Peran penting Douwes Dekker adalah mendirikan Indische Partij (IP) pada 1912 di Bandung. Meski tak bertahan lama, IP diingat sebagai partai politik pertama di Hindia-Belanda. Dengan slogan "Indi voor Indir", IP dideklarasikan sebagai partai politik bagi semua kelompok etnis, untuk memperbaiki nasib orang Indo-Eropa, orang Jawa, dan bangsa lain yang tinggal di Nederlands-Indie.

Berbeda dengan Boedi Oetomo (BO), yang hanya berorientasi pada orang Indonesia, lebih spesifik lagi orang Jawa, pandangan Douwes Dekker ini baru dan asli. Sementara BO hanya merupakan gerakan sosial priayi Jawa, IP merupakan organisasi politik yang lebih luas, merangkul berbagai etnis yang ada di Nederlands-Indië, juga lebih radikal ketimbang BO.

Sneevliet tiba di Hindia-Belanda pada 1913, memelopori gerakan politik rakyat dengan basis teori Marxisme. Mula-mula dia mendirikan Indische Sociaal Democratische Partij (ISDP). ISDP merupakan cikal-bakal Partai Komunis Indonesia (PKI), yang lahir pada 1920-1921. Tapi Sneevliet sudah tidak di Hindia-Belanda saat PKI dibentuk. Dia meninggalkan Nederlands-Indië pada 1918, pulang ke Belanda, lalu ke Moskow. Dari Moskow, ia pergi ke Cina dan di sana ikut ambil bagian mendirikan Partai Komunis Cina pada 1921.

Indische Partij dan ISDP seolah-olah merupakan manifestasi dari karakter Douwes Dekker dan Sneevliet. Sementara Douwes Dekker adalah aktivis yang progresif, Sneevliet teoretikus. ISDP dan IP berhubungan dan Sneevliet kerap mengkritik Douwes Dekker, yang menurut dia telah membuat gerakan politik tanpa teori, atau teorinya sangat samar-samar sehingga lebih bersifat praktis. Meski demikian, Sneevliet mengakui IP lebih radikal dibanding ISDP. Ini karena jiwa Douwes Dekker yang penuh perlawanan. Semangat perlawanan ini terutama ditanamkan kepada keturunan Indo-Eropa, yang kecil jumlahnya, dan orang-orang Indonesia yang menjadi pengikut Insulinde.

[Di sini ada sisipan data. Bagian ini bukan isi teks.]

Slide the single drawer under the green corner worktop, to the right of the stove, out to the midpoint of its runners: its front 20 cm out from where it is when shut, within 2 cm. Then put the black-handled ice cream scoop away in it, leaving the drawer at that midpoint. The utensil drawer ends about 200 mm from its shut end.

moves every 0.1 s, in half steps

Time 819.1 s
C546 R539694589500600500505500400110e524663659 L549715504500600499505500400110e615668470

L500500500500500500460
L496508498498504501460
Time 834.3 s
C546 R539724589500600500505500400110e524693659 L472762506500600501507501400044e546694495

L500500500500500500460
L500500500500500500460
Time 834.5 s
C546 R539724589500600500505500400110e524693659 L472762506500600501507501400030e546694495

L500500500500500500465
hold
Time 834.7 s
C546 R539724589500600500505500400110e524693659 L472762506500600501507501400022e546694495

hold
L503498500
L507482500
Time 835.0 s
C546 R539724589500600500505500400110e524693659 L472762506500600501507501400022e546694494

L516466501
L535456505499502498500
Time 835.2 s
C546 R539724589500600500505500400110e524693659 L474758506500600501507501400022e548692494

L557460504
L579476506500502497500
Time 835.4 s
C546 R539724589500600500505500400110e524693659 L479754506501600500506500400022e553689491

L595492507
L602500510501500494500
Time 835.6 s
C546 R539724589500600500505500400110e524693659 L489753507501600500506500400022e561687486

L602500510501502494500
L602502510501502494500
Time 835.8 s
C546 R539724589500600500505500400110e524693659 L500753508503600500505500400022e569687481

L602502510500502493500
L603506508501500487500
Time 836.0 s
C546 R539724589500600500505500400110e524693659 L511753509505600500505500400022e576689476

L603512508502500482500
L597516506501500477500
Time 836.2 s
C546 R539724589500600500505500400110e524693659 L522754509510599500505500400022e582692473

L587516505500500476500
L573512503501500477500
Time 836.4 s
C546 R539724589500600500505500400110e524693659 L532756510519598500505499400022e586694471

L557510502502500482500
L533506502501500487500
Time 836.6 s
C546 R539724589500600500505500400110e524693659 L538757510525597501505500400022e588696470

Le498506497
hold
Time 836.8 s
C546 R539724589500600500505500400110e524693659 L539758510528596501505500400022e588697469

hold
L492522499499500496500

Yang pertama-tama menjadi perhatian Douwes Dekker adalah perbaikan nasib keturunan Indo-Eropa di Hindia-Belanda. Berikutnya baru nasib orang-orang Jawa yang bekerja sebagai petani, buruh, dan sebagainya. Tapi IP tidak diakui pemerintah Hindia-Belanda lantaran statuta atau anggaran dasar IP terlalu radikal. Pemerintah menganggap IP berbahaya—apalagi tujuan utamanya memerdekakan Nederlands-Indië untuk memperbaiki nasib masyarakat.

Douwes Dekker menegaskan harus ada emansipasi di antara setiap warga masyarakat penghuni Nederlands-Indië. Dalam menggerakkan IP, ia menggabungkan berbagai teori—yang menurut Sneev­liet samar-samar itu—termasuk mengembangkan ide soal kepemimpinan partai. Ia melihat hal-hal yang kurang baik di satu pihak tapi baik di pihak lain, dan semua itu digabungkan menjadi satu. Dia sangat jelas Indo, tapi tahun-tahun belakangan mendeklarasikan diri sebagai orang Indonesia, karena ia lahir di Indonesia dan berpakaian Jawa.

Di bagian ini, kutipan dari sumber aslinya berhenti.